Das Besondere und das Neue ist, „dass es eine Revolution durch junge Menschen ist, die ohne politisches Parteibuch oder eine bestimmte Ideologie agierten. Die Facebook-Generation.” Die Regierung rund um Präsident Mubarak habe die virtuelle Bewegung allerdings nicht ernst genommen und konnte sich nicht vorstellen, dass diese in der Realität ausbrechen könnte. Typisch für Mubarak, da er die Opposition noch nie ernst genommen hat und im Gegenteil gar verachtet. Dennoch schaffte er es in den vergangenen Jahrzehnten ein System der „Deko-Demokratie” zu erschaffen, so Botros weiter.
Was wollen die Demonstranten überhaupt?
Diese Frage warf die dritte Teilnehmerin der Diskussion in den Raum – Ivesa Lübben. Sie ist wissenschaftliche Mitarbeiterin am Centrum für Nah- und Mittelost-Studien an der Philipps-Universität Marburg, lebte von 1990 bis 2004 selbst in Kairo und war dort als Journalistin und wissenschaftliche Autorin tätig.

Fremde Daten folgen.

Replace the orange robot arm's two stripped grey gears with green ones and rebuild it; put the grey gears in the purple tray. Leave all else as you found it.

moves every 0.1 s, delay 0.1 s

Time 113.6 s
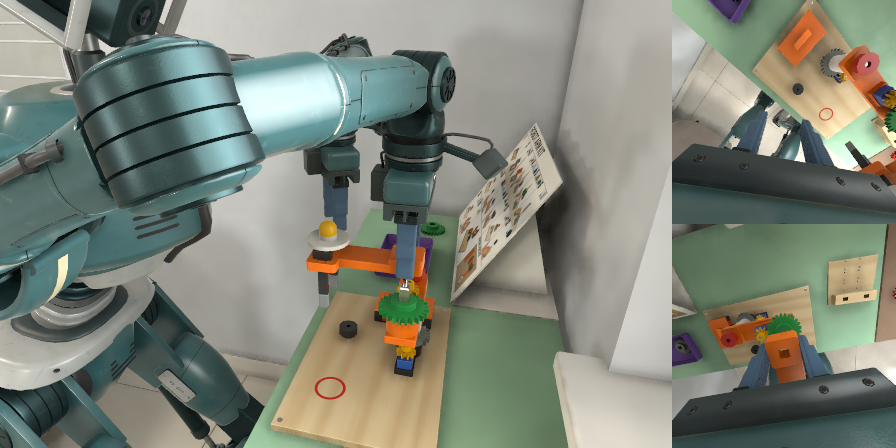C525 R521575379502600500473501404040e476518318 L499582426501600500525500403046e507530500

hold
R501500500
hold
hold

Die Suche nach dem Zweck des Aufstandes ist dabei gar nicht so unwichtig. Denn zu Beginn ging es am 25. Januar – am sogenannten Tag des Zorns – lediglich um vergleichbar kleinere Einschnitte in Politik und Gesellschaft, um eine Verfassungsveränderung, mit dem Ziel eine demokratische Präsidentschaftswahl zu erreichen, die Aufhebung des Ausnahmezustandes und soziale Forderungen wie beispielsweise einen Mindestlohn. Erst, als diese friedliche Demonstration mit übelster Polizeigewalt niedergeschlagen wurde, erhielt der Protest deutlich mehr Feuer. Die gesamte Bewegung wurde durch die Gewalt zu einem Selbstläufer.

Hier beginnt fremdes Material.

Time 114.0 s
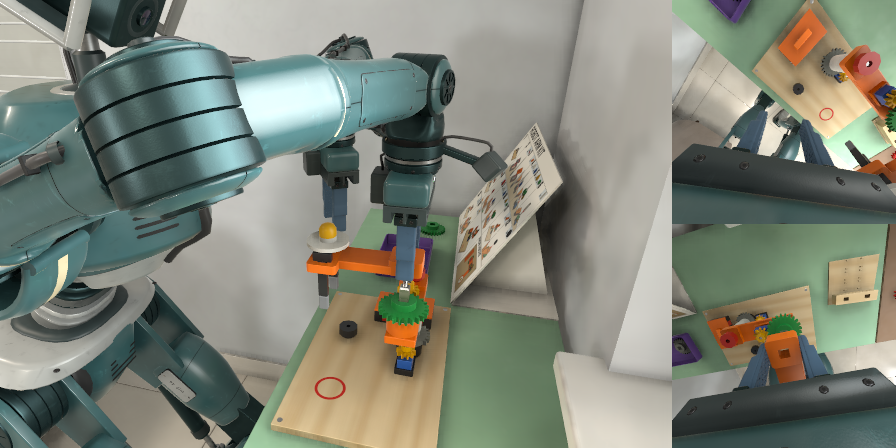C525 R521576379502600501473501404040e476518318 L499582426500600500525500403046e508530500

Besonders hervorheben will Lübben, dass „nicht nur der tunesische Funke dafür verantwortlich war – das notwendige ägyptische Brennmaterial war schon lange da.” Schon seit den 1980er Jahren gibt es immer wieder demokratische Forderungen wie freie Wahlen, „aber das autoritäre Regime hat es durch besondere Raffinesse geschafft, die Herrschaftsstrukturen immer weiter zu festigen.”
Die soziale Basis sei laut Lübben schon lange weggebrochen. Und parallel zur Jugendbewegung gab es bereits 2010 eine Welle an Arbeiterstreiks. Was vollkommen neu war, da Streiks in Ägypten generell verboten sind. Als dann schließlich auch noch die Justiz auf die Barrikaden ging und auf der Straße ihre Unabhängigkeit einforderte, wurden vielen Ägyptern die Augen geöffnet. „Plötzlicher erkannte das Volk, dass es ja Rechte hat”. Und diese forderten die Bürger nun mehr und mehr ein, erläutert Lübbe.

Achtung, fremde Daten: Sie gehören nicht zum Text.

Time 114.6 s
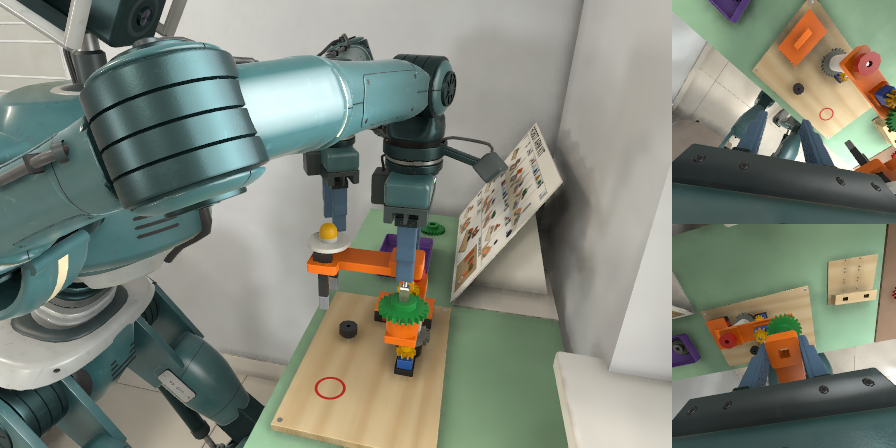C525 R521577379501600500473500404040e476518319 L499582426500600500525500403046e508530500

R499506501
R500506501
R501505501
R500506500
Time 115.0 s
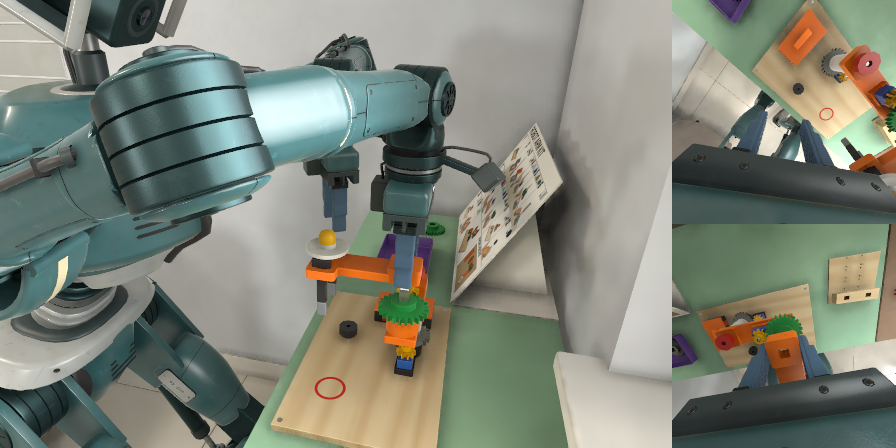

Auch, wenn in den Medien die beiden arabischen Länder Tunesien und Ägypten mit ihren Aufständen in einem Atemzug genannt werden, macht Rachid Quaissa deutliche Unterschiede aus. In Tunesien gab es einen friedlichen und relativ zügigen Abgang des Systems – das Regime hat schnell aufgegeben. Das liege vor allem daran, dass eine kleine, sehr homogene Gruppierung an der Macht gewesen war und es in Tunesien noch dazu kein mächtiges Militär gibt.
In Ägypten dahingegen herrsche eine große und heterogene Herrschaftsklasse, die nicht so leicht abdanken werde. Zudem wäre Ägypten auch ohne das starke Militär nicht denkbar – welches derzeit laut Quaissa allerdings gespalten zu sein scheint. Deshalb erwartet Quaissa einen regelrechten Krieg innerhalb des eigenen Volkes mit gravierendem Ausmaß.
Abschließend macht Quaissa noch einmal seinen Standpunkt deutlich und malt dabei eine schwierige Zukunftsentwicklung aus: „Ich glaube nicht an einen großen Regimewechsel in Ägypten. Auch wenn Mubarak früher oder später abdanken wird. Es wird keinen radikalen Umbruch geben.”